2 Replies Latest reply on Feb 22, 2012 10:47 PM by ivanklimovich

    Match field against itself using 2nd variable

      Hi there,


      I've got transactional data set which goes back to 2010. It contains ~32k unique product_ids. I want to compare 20% of top selling products against the whole 32k to identify the best selling pairs of goods. I have 2 questions:


      As I see it:


      I'm trying to fill the matrix which will have 6.5k rows and 32k columns and each cell will represent the count of instances when order_id for horizontal axis Product_id equals vertical axis Product_id.


      After that I would like to return product_ids of pairs of  each 6.5k products  in descending order.


      Don't know where to start. Just start playing with tool....


      P.S. It looks like I can't apply filte ronly for Vertical axis if I have product_ids in both vertical and horizontal?

        • 1. Re: Match field against itself using 2nd variable
          Jonathan Drummey



          What you're looking to do is have Tableau plot a table with 6.5k * 32k = 208 million cells, I don't think that will be usable nor particularly feasible. I recently read something about Andy Cotgreave demonstrating a viz with somewhere between 1 and 9 million marks that took 3 minutes to display, I have no idea how long 208 million would take, (nor how much memory Tableau would try to use), never mind how long it would take to visually scan the table list. I think not matter way you go you're likely to have to do some further segmentation of the 32k products to make this work.


          There are two options for working with this data in Tableau. One is table calculations, the second is to do a cross product aka Cartesian join to get the combinations. Given your volume of data, I'd suggest doing the latter, and do most of the prep work in your database. The reason why is that your requirements as stated are mostly about how the data is selected and organized, and not so much about needing to do visual analysis on it. Since DBs are designed to sort, filter, and query huge volumes of data it makes sense to do the heavy lifting there. For example, making the list of the top 6.5k products would be one query, that could feed a table that would be used for the cross product query, and then the cross product table could be sorted and filtered by a third query, and it's that data that gets output to Tableau.

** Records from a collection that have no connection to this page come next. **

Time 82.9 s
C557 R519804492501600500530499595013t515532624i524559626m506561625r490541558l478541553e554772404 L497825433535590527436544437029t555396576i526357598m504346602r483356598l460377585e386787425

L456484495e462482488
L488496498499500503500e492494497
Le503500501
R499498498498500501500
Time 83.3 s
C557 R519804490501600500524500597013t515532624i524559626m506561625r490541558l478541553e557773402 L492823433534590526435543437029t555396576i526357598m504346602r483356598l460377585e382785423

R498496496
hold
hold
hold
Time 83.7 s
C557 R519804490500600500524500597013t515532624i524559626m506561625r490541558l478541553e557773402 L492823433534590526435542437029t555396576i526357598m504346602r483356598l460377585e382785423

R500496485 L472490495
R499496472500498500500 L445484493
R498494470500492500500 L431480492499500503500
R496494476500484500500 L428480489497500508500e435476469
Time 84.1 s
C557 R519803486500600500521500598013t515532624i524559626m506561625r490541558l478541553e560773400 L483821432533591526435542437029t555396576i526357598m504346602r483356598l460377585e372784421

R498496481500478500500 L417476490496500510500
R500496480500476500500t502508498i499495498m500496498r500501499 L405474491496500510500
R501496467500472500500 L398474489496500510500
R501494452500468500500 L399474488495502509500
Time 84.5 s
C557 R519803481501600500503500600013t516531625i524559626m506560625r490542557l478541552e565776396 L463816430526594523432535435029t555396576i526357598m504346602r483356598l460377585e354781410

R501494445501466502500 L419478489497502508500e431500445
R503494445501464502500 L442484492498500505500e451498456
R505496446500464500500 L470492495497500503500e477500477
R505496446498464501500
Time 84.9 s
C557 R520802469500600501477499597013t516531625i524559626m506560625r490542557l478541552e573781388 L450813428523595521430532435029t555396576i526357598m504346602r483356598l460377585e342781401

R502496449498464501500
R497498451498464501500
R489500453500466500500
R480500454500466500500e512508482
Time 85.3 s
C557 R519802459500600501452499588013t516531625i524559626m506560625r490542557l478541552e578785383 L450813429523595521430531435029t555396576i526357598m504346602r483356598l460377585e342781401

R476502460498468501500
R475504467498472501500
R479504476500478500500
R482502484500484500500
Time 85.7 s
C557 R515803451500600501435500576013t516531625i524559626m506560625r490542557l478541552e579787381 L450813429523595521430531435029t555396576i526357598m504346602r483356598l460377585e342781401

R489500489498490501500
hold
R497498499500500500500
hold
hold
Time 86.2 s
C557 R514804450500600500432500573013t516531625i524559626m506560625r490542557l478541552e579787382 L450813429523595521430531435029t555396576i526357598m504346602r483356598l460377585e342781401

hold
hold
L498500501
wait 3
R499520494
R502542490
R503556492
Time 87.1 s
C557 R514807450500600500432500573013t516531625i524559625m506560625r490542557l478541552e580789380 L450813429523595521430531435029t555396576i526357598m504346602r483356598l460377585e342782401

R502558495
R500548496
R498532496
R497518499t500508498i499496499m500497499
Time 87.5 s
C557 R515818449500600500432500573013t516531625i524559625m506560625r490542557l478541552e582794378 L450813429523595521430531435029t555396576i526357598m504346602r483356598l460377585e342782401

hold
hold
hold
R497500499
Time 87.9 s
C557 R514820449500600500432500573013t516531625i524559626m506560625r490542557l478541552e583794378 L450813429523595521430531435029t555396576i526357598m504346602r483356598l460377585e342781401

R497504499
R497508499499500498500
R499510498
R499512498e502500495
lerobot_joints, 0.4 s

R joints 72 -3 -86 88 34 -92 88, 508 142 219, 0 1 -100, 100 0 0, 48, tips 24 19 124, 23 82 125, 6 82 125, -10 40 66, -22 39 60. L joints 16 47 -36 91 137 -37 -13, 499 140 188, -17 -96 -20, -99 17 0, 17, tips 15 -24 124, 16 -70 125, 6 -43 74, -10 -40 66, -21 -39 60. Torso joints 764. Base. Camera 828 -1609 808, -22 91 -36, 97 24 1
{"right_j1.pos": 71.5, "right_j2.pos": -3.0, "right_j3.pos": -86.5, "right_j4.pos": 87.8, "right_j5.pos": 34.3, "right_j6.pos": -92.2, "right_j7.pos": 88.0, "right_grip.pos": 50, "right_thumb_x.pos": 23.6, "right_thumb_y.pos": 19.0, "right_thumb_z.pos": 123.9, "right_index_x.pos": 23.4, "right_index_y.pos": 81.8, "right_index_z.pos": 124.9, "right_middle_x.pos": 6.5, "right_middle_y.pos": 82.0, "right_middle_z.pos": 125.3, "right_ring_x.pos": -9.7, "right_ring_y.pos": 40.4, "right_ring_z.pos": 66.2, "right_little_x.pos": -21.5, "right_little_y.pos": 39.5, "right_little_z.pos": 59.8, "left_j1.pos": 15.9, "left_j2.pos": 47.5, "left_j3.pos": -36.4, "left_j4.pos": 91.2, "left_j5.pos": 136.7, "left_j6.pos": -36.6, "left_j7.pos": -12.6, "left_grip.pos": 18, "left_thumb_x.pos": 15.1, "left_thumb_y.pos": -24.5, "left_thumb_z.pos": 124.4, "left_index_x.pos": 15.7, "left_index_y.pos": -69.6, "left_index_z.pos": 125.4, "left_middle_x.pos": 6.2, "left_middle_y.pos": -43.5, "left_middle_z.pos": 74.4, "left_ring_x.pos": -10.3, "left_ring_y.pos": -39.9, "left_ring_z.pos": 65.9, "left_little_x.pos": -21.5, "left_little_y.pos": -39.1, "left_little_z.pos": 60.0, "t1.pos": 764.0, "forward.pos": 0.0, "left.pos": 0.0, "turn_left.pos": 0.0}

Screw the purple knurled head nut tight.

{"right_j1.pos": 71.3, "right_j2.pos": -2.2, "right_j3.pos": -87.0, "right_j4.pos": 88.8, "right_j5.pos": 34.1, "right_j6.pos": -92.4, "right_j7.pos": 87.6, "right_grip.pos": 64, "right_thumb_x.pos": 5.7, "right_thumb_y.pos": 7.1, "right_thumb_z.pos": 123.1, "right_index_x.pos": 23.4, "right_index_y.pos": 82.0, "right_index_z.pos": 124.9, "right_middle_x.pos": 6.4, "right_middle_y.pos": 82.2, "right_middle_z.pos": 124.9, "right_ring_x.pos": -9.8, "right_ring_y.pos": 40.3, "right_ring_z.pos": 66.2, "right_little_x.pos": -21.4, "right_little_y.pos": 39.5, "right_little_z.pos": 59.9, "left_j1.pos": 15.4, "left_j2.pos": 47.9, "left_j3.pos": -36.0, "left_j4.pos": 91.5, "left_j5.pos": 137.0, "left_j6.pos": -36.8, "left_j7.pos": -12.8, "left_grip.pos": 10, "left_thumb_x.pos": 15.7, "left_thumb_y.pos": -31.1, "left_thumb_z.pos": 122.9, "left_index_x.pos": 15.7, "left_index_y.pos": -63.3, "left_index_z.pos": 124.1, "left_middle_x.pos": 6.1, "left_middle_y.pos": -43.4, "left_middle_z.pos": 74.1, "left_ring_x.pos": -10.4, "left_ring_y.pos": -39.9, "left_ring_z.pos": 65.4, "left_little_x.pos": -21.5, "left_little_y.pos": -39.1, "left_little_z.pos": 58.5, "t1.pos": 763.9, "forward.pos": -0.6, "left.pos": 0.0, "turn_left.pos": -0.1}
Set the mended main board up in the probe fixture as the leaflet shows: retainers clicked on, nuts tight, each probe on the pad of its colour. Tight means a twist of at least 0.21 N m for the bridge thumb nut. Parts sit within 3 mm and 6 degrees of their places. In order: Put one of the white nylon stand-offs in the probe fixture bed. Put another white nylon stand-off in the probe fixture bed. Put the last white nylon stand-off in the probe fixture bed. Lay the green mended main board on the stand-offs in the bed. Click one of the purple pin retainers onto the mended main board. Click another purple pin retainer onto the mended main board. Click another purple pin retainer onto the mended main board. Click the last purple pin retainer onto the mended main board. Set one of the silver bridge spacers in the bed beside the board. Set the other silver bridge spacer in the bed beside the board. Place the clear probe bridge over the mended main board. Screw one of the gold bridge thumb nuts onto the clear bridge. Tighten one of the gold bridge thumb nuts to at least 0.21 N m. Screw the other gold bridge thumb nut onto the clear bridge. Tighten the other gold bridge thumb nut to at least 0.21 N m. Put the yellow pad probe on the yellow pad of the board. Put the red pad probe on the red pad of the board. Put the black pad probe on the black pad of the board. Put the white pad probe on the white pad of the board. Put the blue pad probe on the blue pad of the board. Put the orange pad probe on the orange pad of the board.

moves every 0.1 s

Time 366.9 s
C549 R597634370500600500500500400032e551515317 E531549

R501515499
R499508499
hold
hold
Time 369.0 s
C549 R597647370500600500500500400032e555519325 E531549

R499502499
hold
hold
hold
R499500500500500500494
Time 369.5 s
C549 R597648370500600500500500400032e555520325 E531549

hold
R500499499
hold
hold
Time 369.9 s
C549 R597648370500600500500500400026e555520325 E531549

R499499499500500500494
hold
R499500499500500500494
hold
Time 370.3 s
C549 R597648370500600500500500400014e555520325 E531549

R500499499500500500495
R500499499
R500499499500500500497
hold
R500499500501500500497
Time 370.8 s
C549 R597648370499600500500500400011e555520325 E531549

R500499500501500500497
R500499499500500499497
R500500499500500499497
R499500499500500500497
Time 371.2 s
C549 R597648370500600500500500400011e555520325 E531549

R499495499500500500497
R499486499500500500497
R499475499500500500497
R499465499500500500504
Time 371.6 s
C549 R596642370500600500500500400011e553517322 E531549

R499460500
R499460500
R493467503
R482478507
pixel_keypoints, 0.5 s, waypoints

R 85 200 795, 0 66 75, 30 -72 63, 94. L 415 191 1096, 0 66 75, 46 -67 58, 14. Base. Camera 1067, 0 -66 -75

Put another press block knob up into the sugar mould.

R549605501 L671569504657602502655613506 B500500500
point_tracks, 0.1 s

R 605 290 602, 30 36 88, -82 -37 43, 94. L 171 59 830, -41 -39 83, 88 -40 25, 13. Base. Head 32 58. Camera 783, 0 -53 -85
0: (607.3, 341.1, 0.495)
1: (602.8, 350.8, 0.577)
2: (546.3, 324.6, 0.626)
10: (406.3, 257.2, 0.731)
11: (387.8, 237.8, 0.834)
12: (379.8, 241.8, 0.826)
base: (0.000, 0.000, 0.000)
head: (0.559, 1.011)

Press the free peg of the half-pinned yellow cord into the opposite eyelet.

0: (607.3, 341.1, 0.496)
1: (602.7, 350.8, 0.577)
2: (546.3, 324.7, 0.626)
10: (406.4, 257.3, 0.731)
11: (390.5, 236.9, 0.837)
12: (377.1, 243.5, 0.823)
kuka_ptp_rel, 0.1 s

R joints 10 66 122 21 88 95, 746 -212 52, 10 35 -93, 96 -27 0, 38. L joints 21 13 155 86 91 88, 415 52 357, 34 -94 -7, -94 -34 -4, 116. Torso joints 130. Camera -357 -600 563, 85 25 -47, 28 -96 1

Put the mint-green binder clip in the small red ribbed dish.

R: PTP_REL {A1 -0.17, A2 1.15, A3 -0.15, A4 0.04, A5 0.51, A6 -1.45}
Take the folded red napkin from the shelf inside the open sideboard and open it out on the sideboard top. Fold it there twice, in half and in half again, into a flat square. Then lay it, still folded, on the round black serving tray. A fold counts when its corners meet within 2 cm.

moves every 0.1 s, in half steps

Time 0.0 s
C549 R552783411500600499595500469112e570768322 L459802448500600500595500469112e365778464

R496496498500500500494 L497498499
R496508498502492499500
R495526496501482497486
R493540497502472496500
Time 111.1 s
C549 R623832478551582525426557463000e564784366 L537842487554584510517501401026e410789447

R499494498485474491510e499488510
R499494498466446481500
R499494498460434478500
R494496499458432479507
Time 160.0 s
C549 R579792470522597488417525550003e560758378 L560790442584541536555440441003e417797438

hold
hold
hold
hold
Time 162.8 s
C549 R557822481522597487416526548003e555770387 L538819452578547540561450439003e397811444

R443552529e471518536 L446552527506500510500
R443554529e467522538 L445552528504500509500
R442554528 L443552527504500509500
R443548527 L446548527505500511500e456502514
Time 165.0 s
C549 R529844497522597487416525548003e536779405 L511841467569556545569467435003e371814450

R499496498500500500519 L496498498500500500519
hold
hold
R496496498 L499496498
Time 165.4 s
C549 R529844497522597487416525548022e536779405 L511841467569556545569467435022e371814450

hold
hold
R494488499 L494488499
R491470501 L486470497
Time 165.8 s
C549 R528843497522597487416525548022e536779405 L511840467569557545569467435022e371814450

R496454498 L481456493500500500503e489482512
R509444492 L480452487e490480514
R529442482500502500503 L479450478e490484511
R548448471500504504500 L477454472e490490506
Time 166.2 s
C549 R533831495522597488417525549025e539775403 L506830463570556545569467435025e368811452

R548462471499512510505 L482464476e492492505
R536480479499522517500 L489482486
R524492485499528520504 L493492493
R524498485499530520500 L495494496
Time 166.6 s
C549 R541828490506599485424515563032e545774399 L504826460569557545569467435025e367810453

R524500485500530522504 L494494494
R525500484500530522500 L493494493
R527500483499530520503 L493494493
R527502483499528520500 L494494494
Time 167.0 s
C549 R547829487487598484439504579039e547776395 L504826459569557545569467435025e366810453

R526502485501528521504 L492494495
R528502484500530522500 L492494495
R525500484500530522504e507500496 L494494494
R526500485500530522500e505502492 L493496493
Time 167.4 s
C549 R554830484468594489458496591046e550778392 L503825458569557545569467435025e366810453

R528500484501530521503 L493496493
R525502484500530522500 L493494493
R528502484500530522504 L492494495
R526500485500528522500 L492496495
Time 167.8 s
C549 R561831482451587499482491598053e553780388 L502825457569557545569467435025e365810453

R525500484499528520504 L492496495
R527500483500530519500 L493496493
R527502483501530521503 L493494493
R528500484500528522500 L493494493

          Here are links to a few discussions to get you started:


          Working with large data sets and self-joins:




          Displaying self-join results in a crosstab, allowing for filtering:


          And here's a place to start with table calculations, if you go that route:


          The Tableau videos are also great.



          • 2. Re: Match field against itself using 2nd variable

            Thanks, Jonathan. I think you are right. I've already switched to db option.